Fragmentos – Direcionamentos

Sei que existe uma proposta de lei encaminhada já há algum tempo que comprova a viabilidade do projeto de extinção da polícia militar. Sinceramente, acho desejável, necessário até, mas não penso que este seja o único modo possível de encaminhar a questão. Me parece mais interessante investir em um projeto de ‘desescolarização’ mais amplo da sociedade como um todo. De que forma? Contaminando as cidades “com ideias de arte” a partir de espaços como OCUPAÇÕES (mais ou menos como faz Chapolim, a certa altura deste vídeo: https://www.youtube.com/watch?v=_ahMaiRodNw). Insistir em noções como horizontalidade, auto-gestão e descentralização a partir destes espaços é de certa forma encorajar um levante; alguma dúvida de que é preciso?

Se é verdade que o regime estético, como propõe Jacques Rancière, “identifica a arte no singular e desobriga essa arte de toda e qualquer regra específica, de toda hierarquia de temas, gêneros e artes”,  temos de fato, como propõe o pensador, uma ‘Revolução’ a considerar. Pois se então pensamos mais na possibilidade de manifestação de diferenças do que no estabelecimento de hierarquias, temos aí uma ideia da medida em que toda nossa estética precisa ser reinventada.

Embora a ideia de que talvez nunca tenhamos sido modernos esteja mais em voga (considerando aqui a força do pensamento de Bruno Latour na metafísica canibal de Viveiros de Castro), acredito ser útil lembrar o que vinha propondo Andreas Huyssen, em meados dos anos 80, quando a pós-modernidade não era ainda um conceito tão universalmente desprezado.  Ele dizia que “[a]s fronteiras entre arte erudita (high art) e cultura de massa tornaram-se cada vez mais difusas, e nós deveríamos começar a ver esse processo como uma oportunidade ao invés de lamentar perda de qualidade e falta de ousadia”. (…)

“Por já algum tempo, artistas e escritores tem vivido e trabalhado depois da Grande Divisão. É tempo de os críticos entenderem”.

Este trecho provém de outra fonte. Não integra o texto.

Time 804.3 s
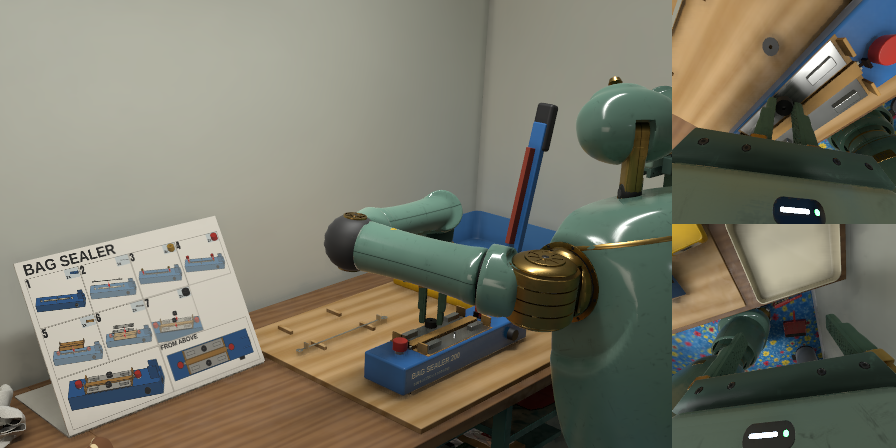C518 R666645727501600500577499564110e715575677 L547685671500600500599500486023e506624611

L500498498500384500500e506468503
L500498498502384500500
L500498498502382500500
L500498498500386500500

Ora, em nosso caso, questionar hierarquias em termos culturais faz ver de imediato a força de coisas como o xamanismo, por exemplo. As consequências são irrecusáveis. É a razão pela qual eu mesmo venho me apropriando do termo ‘tecnoxamanismo’, reconhecendo por aí um caminho possível para um amplo processo de (re-des)organização política (considere a potência de uma aproximação possível entre as pesquisas de Beatriz Labate, Fabiane Borges, e Laymert Garcia, por exemplo, o que é preciso para esta aproximação ocorrer? Resposta: apoio ao desenvolvimento de pesquisas autônomas coletivas; condições econômicas menos miseráveis).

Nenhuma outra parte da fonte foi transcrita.